Most of my large projects are using Entity Framework. And Entity Framework is known to sometimes create crazy sql requests. Or rather it easily allows developers to create crazy queries. It is really easy to throw couple .Include()
into your query and then return objects as they come from EF:
var products = dbContext.Products.Include(p => p.Tags)
.Include(p => p.Reviews)
.ToList(); // first query
foreach(var prod in products)
{
var reviewers = prod.Reviews.Select(r => r.Owner).ToList(); // N+1
}
The above code is fictional, but most likely will produce N+1 issue. N+1 issue is when you don’t just issue a SELECT
query, but follow up every returned row by another SELECT
query to retrieve related entries. This is caused by EF feature called Lazy Loading. Read better explanation about Lazy Loading problem here. Basically think that your first query for Products returns 1000 records. Then in case of N+1, operation inside of foreach
loop will produce another thousand queries to your database.

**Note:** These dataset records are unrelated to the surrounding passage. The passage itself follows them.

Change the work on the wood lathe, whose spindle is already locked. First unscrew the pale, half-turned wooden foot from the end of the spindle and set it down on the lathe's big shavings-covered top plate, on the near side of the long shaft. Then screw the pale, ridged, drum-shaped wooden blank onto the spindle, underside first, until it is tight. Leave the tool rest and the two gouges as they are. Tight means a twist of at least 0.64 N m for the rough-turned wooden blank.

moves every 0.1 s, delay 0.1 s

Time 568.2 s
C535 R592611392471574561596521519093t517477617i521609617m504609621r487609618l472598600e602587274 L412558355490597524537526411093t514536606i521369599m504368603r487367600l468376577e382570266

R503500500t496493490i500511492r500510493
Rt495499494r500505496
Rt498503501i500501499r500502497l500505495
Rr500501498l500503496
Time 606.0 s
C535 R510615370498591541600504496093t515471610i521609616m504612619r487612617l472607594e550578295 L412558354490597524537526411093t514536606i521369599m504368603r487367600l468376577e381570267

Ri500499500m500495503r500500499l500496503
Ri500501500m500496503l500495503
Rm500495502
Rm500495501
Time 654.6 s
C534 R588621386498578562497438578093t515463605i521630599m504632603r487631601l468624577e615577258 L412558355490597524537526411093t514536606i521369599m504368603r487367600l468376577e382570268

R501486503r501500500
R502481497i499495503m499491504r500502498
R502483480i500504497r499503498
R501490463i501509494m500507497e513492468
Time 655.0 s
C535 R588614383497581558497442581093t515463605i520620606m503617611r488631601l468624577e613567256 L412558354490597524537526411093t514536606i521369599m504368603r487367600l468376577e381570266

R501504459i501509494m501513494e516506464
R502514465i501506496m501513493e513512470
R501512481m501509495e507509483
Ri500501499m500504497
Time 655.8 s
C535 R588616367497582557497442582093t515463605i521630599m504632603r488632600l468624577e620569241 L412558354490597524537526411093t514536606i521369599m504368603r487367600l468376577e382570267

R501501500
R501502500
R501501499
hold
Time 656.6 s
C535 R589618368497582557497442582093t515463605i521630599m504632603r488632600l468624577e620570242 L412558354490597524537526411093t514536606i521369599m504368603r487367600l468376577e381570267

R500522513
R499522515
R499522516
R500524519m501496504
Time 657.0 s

This is a well known problem and there are a lot of resources talking about how to fix it. Once you know you have this problem, it is easy to fix. But knowing about it is another matter.
Usually development happens against a database with some test data. This database usually has a few records in each tables, not as much as you would normally have in your production. So when developer introduces N+1, on his local machine the query might execute fast enough not to notice a problem. And when this code is pushed into production, this eventually causes a performance problem.
Another performance problem I found when using EF is throwing away data requested from database. You might have Product
entity with hundreds of properties. And then doing things like this:
var product = dbContext.Products.FirstOrDefault(p => p.ProductId == 42);
return product.Name
EF will generate a query that gets every field of Product
object, serialise that into memory. But you only need a Name
– you throw away all the rest of requested data. This might not sound like much, but if you have BLOB data stored on Product, and your Database Server is not on the same server-rack as you Web-server, network transfer and memory consumption can add up and cause trouble.
Again, once you know there is an issue, it is easy to fix. But how do you know there is an issue??
The easiest way is to look on the queries that are executed by your application. There are a few ways to do that – one of them is to run SQL Server Profiler. But this is a heavy-weight beast that does everything and a kitchen sink. And I can never remember how to configure it correctly so it shows only the stuff I want to see and not every sneeze and scratch that SQL Server does internally. Another recommended way is to use MiniProfiler. I used it, it is cool and easy. Until it craps all over you: have you tried looking on N+1 issue of any sizeable dataset/query? It crashes any browser with amount of DOM elements. It has it’s uses and very nifty, but after a few incidents when I had a real nasty N+1 and had to disable MiniProfiler just to be able to debug, we parted our ways. Now I prefer external profilers.
Express Profiler
I’ve spent some time trying to find a tool that would satisfy all my desires and seems like there is a winner: Express Profiler. It is free and easy to configure. I usually have it running in a background when I write any queries – just to check if page have filled with N+1 queries for related objects requests.
As a rule of a thumb if your application’s page refresh causes profiler’s screen to fill-up with requests you have an N+1 problem. If your Reads
or CPU
count is high, but you don’t really expect a high read query, you might have another problem: getting data, but then throwing it away. But this is less of a rule.
If your query is very long, does many joins and returns many fields. But you actually use only a handful of fields from that object:
Then you definitely getting all this data then throwing it away data, wasting network bandwidth and memory.
Usage
One thing that I always do when use Express Profiler is exclude connection reset
events. You can do this by adding exclusion of %sp_reset_connection%
to the default set of filters:
And then always run profiler with filters:
Conclusion
If you are using any type of ORM: EF or NHibernate or any other where you don’t write queries by hand, Express Profiler is a must have tool. And it must be running on your machine whenever you write DB-related code.
So go to https://expressprofiler.codeplex.com/ download, install and use it!
p.s. I’m not in any way related to the tool promoted here.